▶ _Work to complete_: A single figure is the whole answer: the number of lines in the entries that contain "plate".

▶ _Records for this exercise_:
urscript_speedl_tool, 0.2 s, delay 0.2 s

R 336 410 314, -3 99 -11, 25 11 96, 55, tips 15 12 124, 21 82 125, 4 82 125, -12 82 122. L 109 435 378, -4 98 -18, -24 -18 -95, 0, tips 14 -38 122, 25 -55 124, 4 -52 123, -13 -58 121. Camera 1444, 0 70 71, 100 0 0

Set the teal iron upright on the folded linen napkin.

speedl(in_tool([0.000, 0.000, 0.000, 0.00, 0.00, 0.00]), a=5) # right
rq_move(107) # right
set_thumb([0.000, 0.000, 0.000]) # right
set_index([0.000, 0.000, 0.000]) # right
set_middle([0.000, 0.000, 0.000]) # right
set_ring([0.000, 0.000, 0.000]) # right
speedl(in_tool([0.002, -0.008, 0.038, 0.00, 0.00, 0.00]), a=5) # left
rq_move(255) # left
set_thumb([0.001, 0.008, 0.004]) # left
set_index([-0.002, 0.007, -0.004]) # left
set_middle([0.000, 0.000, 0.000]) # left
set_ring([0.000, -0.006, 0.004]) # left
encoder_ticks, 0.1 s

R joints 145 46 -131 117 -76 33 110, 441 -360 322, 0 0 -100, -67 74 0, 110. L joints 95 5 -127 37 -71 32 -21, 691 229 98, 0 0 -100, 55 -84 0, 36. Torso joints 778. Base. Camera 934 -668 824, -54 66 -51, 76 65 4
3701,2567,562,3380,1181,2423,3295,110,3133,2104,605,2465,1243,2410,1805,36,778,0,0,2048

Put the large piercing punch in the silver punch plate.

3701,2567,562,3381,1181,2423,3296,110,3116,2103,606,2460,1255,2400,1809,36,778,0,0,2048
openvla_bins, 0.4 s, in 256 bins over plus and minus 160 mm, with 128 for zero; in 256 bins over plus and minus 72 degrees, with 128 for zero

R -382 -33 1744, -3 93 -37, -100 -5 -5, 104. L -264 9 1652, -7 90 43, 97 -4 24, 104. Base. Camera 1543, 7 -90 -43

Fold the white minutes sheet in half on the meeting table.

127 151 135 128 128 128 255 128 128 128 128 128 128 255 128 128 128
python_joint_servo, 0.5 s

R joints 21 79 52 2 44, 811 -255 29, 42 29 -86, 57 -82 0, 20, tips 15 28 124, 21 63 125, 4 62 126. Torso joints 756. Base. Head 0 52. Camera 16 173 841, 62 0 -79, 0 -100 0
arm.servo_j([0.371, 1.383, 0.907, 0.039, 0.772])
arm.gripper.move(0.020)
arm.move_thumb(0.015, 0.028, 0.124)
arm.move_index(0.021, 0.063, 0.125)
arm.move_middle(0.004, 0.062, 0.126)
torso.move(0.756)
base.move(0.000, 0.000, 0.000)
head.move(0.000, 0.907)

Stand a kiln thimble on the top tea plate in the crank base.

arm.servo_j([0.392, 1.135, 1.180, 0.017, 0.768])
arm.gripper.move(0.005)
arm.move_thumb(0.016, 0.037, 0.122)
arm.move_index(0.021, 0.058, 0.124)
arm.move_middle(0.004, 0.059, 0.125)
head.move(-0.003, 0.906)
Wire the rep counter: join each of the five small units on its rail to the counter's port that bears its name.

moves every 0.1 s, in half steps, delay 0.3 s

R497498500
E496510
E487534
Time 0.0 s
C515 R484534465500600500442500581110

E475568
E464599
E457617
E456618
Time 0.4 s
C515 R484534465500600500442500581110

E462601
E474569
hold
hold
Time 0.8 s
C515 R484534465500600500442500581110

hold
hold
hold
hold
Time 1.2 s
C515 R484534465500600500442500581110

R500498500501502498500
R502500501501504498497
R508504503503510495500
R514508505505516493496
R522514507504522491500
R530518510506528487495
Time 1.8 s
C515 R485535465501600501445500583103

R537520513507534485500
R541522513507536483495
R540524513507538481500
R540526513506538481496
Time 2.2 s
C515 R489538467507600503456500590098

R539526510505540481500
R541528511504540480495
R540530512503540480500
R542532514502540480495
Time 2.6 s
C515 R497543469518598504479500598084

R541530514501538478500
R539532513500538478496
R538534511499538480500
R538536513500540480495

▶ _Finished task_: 2